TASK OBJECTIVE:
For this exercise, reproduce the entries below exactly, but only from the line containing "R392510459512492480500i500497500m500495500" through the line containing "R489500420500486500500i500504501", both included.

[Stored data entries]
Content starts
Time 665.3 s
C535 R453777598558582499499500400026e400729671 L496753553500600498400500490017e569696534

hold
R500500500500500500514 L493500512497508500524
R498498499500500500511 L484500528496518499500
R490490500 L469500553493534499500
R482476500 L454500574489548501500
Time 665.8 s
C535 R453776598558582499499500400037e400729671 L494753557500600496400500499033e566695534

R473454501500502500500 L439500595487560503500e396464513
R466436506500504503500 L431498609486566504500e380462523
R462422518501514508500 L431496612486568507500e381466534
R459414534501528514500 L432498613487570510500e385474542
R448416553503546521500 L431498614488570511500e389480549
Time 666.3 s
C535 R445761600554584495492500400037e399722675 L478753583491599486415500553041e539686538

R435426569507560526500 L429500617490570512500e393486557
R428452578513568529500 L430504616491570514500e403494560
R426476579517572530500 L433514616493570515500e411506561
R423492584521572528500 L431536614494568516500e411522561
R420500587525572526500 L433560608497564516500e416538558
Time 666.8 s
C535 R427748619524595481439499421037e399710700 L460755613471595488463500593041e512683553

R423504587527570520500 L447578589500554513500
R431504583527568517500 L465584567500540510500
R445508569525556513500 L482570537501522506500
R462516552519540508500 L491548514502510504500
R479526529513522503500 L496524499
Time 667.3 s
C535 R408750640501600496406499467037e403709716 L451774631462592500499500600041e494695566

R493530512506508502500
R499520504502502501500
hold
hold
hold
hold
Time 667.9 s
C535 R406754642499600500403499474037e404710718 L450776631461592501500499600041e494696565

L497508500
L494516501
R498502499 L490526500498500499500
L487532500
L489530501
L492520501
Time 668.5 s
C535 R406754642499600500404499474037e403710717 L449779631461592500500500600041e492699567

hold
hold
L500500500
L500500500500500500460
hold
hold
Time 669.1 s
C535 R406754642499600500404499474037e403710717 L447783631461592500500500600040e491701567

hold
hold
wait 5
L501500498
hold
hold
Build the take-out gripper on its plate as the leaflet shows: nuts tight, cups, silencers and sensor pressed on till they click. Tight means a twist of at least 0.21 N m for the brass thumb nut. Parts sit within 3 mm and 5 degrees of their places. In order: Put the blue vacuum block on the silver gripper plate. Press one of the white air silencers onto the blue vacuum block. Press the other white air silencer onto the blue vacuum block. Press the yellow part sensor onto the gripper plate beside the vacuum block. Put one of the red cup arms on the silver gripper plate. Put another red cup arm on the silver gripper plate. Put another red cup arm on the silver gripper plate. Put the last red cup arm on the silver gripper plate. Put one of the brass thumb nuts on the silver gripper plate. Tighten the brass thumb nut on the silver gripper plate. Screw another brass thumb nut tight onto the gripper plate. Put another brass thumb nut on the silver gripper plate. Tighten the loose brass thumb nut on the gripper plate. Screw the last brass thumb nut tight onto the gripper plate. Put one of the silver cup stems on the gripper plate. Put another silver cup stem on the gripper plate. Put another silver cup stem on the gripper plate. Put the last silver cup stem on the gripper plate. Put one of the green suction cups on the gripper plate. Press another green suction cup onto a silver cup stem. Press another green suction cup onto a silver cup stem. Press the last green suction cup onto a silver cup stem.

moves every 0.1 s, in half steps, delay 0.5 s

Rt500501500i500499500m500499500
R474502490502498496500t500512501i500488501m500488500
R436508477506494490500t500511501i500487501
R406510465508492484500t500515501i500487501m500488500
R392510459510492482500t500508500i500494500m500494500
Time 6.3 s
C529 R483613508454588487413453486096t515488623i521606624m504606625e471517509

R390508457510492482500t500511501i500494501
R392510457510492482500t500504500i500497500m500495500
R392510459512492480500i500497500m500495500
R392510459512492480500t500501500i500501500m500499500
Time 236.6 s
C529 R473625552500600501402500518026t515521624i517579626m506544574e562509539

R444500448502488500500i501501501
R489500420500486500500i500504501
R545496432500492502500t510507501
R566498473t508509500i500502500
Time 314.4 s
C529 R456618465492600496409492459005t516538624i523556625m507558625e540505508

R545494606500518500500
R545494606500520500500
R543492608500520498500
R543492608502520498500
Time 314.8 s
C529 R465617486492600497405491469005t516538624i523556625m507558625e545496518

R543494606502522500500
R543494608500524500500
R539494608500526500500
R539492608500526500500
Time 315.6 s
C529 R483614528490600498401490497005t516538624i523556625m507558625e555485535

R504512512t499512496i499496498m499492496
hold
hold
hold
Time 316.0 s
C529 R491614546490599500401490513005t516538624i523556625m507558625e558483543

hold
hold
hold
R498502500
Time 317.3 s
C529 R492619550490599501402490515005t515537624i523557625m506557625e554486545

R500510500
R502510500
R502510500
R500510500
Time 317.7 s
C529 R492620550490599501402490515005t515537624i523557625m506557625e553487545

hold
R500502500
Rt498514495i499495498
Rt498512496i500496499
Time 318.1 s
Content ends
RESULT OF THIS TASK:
R392510459512492480500i500497500m500495500
R392510459512492480500t500501500i500501500m500499500
Time 236.6 s
C529 R473625552500600501402500518026t515521624i517579626m506544574e562509539

R444500448502488500500i501501501
R489500420500486500500i500504501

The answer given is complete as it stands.